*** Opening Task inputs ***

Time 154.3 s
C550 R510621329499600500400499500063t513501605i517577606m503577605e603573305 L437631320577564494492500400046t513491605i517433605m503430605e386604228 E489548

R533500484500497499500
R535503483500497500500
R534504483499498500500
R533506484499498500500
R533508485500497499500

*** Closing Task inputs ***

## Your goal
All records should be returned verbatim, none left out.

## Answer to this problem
Time 154.3 s
C550 R510621329499600500400499500063t513501605i517577606m503577605e603573305 L437631320577564494492500400046t513491605i517433605m503430605e386604228 E489548

R533500484500497499500
R535503483500497500500
R534504483499498500500
R533506484499498500500
R533508485500497499500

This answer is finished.